The study was published in Frontiers in Aging Neuroscience, it brought together an interdisciplinary team of neurologists, neuroscientists and experts on sugar metabolism
Behavioral and metabolic changes
In the wild, starving animals activate behavioral and metabolic changes to aid their survival once fat stores are depleted. This includes the development of foraging behavior, reduced energy production, and the development of insulin resistance which reduces the uptake of glucose into muscle, thereby promoting preferential uptake by the brain (Koffler and Kisch, 1996; Cahill, 2006).

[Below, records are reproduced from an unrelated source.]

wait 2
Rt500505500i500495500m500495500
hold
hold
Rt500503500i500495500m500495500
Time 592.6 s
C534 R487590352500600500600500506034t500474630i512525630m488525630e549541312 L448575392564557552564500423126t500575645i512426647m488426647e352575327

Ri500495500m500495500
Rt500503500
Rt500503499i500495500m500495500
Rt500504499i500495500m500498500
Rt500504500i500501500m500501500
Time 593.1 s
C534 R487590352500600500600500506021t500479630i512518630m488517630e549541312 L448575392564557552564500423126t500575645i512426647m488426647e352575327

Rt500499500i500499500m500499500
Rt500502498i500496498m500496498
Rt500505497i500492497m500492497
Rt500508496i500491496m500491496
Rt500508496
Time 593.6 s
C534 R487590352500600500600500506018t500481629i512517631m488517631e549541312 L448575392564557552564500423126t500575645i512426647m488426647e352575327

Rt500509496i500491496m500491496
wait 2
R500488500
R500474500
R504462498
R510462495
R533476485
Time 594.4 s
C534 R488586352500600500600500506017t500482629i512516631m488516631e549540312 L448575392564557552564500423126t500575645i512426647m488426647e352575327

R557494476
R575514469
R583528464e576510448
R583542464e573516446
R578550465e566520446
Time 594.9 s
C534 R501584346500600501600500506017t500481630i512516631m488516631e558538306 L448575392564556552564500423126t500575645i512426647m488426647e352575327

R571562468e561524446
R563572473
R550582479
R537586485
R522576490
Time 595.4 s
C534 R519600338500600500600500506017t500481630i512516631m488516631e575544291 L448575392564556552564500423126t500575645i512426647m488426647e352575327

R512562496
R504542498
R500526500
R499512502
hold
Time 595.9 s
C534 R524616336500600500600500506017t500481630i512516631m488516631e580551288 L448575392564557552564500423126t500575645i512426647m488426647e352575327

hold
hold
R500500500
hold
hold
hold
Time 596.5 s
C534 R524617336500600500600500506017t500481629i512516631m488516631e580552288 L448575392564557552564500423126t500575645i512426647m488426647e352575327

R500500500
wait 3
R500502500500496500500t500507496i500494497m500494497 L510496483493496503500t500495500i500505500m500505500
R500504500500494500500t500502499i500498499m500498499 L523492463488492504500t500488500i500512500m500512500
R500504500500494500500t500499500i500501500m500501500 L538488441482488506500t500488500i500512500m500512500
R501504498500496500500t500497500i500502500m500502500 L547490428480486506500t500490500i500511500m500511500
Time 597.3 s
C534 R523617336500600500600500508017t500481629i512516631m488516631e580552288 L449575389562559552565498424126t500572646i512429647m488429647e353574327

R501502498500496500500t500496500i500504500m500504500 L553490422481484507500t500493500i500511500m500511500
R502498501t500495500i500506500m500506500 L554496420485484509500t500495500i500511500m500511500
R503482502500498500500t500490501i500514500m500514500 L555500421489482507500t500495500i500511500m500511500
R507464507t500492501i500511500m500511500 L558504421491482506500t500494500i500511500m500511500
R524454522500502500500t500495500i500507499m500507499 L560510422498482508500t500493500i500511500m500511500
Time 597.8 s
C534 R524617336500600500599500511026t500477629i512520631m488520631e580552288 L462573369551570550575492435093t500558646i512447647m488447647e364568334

Studies in humans have largely confirmed these results. The administration of fructose has unique effects on the attention and reward centers, resulting in more hunger and desire for sugary foods than glucose and which is linked to reduced cortical activity (Purnell et al., 2011).
In addition to stimulating hunger, thirst and the search for food, fructose increases the storage of fats, including in the liver, blood (triglycerides) and adipose tissue, thus providing stored energy as well as metabolic water when needed (Johnson et al., 2016).
Deleterious effects of uric acid. Uric acid, generated by fructose, increases blood pressure responses by reducing endothelial nitric oxide, stimulating oxidative stress, and activating the renin-angiotensin system. There is also a very active stimulation of innate immunity, probably mediated by uric acid. These are all protective systems to help survive extreme conditions like famine.
But it is speculated that if it lasts too long, chronic mitochondrial oxidative stress results in impaired mitophagy with the buildup of damaged mitochondria and fewer functioning mitochondria (Shefa et al., 2019), thus affecting overall energy production. and metabolism and resulting in increased dependence on glycolysis.
Generation of fructose in the body Certain foods that do not contain fructose also activate aldose reductase (AR) and stimulate endogenous fructose production, including high glycemic carbohydrates, salty foods, and alcohol (Lanaspa et al., 2013, 2018 ; Wang et al., 2020).
Aldose reductase is expressed in neurons, including the hippocampus (Picklo et al., 2001; Hwang et al., 2017). The activation of aldose reductase leading to the generation of fructose has been shown in the brain after dehydration in rats (Song et al., 2017) as well as after glucose loading in humans (Hwang et al. , 2017). Importantly, there is evidence of endogenous fructose production in patients with Alzheimer's disease, with intracerebral sorbitol and fructose levels 3-5 times higher than normal (Xu et al., 2016) .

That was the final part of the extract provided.